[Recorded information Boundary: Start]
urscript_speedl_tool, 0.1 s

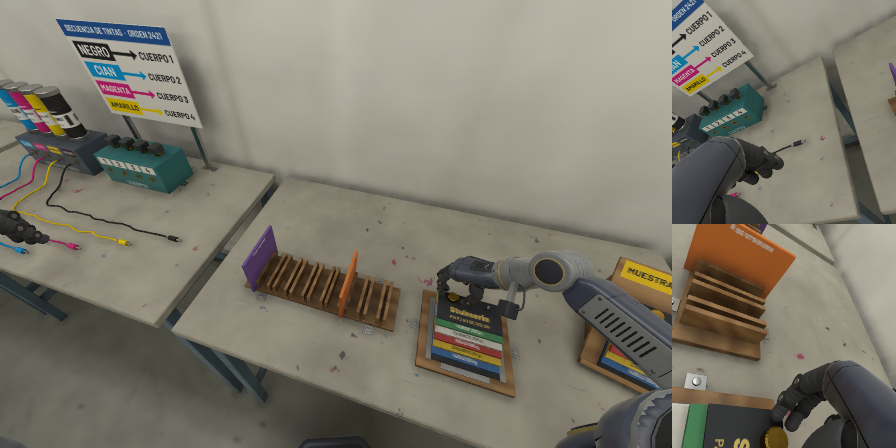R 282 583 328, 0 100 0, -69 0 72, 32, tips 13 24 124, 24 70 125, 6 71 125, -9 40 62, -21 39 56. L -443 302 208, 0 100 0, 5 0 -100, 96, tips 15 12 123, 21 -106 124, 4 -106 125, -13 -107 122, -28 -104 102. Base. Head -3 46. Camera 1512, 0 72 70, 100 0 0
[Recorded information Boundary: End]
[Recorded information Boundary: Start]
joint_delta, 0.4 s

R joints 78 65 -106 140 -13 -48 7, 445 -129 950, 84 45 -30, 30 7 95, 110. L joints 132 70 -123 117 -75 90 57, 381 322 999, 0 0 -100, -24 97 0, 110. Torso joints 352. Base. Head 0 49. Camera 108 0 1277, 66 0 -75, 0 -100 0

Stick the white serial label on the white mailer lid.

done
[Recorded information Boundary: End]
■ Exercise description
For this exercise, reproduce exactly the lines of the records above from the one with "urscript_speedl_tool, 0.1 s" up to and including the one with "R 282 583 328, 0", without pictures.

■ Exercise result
urscript_speedl_tool, 0.1 s

R 282 583 328, 0 100 0, -69 0 72, 32, tips 13 24 124, 24 70 125, 6 71 125, -9 40 62, -21 39 56. L -443 302 208, 0 100 0, 5 0 -100, 96, tips 15 12 123, 21 -106 124, 4 -106 125, -13 -107 122, -28 -104 102. Base. Head -3 46. Camera 1512, 0 72 70, 100 0 0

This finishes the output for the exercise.